[Mb-civic] Arnold Terminates Himself - Harold Meyerson - Washington Post Op-Ed

William Swiggard swiggard at comcast.net
Thu Nov 10 10:57:49 PST 2005


Arnold Terminates Himself

By Harold Meyerson
Thursday, November 10, 2005; Page A29

LOS ANGELES -- Arnold Schwarzenegger's nine mad months of governing 
Democratic California as a partisan Republican came to the most 
predictable of unhappy endings here on Tuesday. Each of the four ballot 
measures he inflicted on voters in his special election lost decisively 
-- his spending-limit proposal tanking by 24 percent, and his measure to 
curb the clout of public-sector unions (Proposition 75) by 7 percent. 
The mystery of this election is what on earth Schwarzenegger could have 
been thinking: No comparable elected official in recent memory has 
picked a fight so gratuitously and come out of it so beat up.

Back in January Schwarzenegger's approval rating stood at 62 percent in 
the Public Policy Institute of California's poll. Then, in short order, 
he called for axing the pensions of the state's public employees, which 
would have eliminated the survivor benefits for widows and orphans of 
police officers and firefighters. He tried to stall the implementation 
of a law mandating a nurse-to-patient ratio in hospitals and attacked 
the nurses' union as a special interest. He reneged on a commitment to 
restore funding for the state's schools. He went after the public 
employees unions by backing Proposition 75. And the sky fell on him.

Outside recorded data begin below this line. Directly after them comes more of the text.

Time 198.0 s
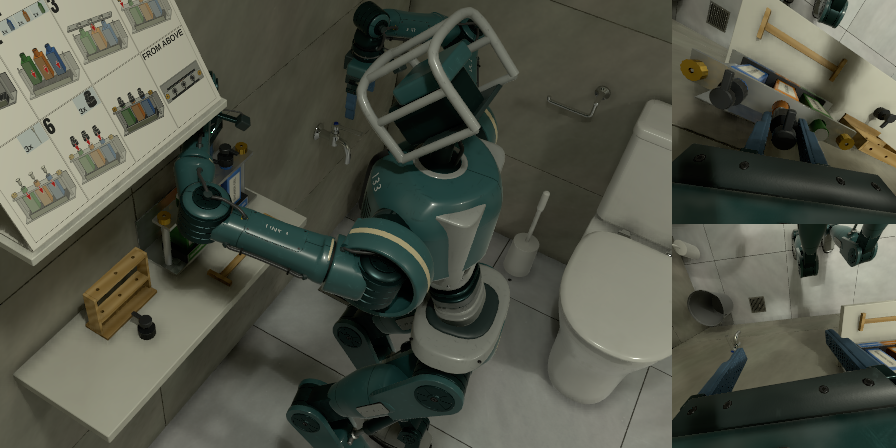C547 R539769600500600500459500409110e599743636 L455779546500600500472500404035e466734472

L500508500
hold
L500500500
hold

California's unions produced a torrent of advertising that featured 
cops, nurses, teachers and firefighters condemning the governor. They 
revved up the most effective Democratic voter mobilization operation in 
the nation. When they were done, not only did the governor's 
propositions fail but his approval rating in the most recent PPIC poll 
collapsed to a Bushian 35 percent.

"Arnold's mistake was to try to leverage his popularity to advance the 
Republican platform, which doesn't have much support in California," the 
state's Democratic Assembly speaker, Fabian Nez, remarked a few days 
before the vote. "The Republicans see him as a vehicle to move their 
agenda, and he's done that rather than try to enlarge their agenda."

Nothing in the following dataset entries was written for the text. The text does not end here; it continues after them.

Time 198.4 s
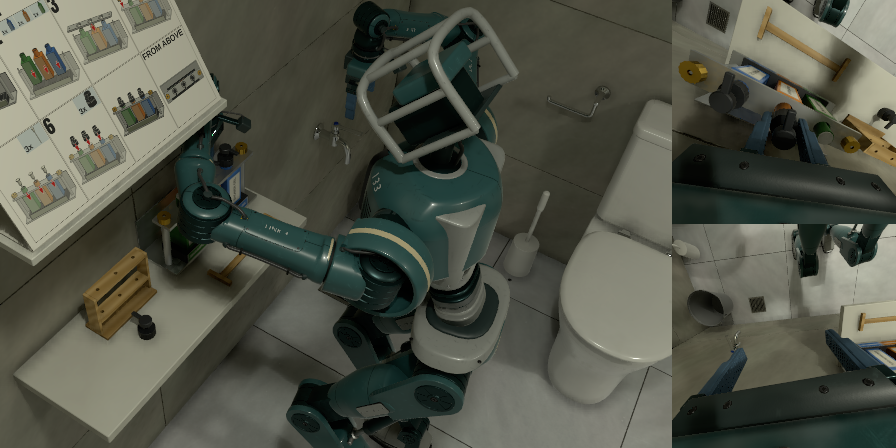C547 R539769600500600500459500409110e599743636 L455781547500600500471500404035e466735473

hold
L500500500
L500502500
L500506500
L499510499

You'd think the Governator would know better. He was elected less as a 
partisan Republican than as an outsider who could forge bi- and 
nonpartisan solutions in a fractious Sacramento. Sometime last winter, 
though, he forgot who he'd been when the voters elected him. He began 
spouting the gospel according to Grover Norquist, the anti-tax, 
anti-union Republican strategist. But Norquist's Proposition 226 -- a 
1998 anti-union California ballot measure that essentially prefigured 
this year's Proposition 75 -- had gone down in a heap. Why did 
Schwarzenegger think he could prevail with a warmed-over version seven 
years later? Particularly since California is just about the only state 
in which union density has actually increased over the past half-decade?

The answer is: the special election. By calling yet another election in 
election-weary California, Schwarzenegger was counting on engendering so 
much voter revulsion at the election itself that only a relative handful 
of disproportionately Republican voters would actually go to the polls. 
After all, the past two special elections to feature only propositions 
and no candidates on the ballot -- one in 1979, the other in 1993 -- 
both had roughly 37 percent turnout. The unions understood that their 
task was to push turnout over 40 percent, and on Tuesday they did just that.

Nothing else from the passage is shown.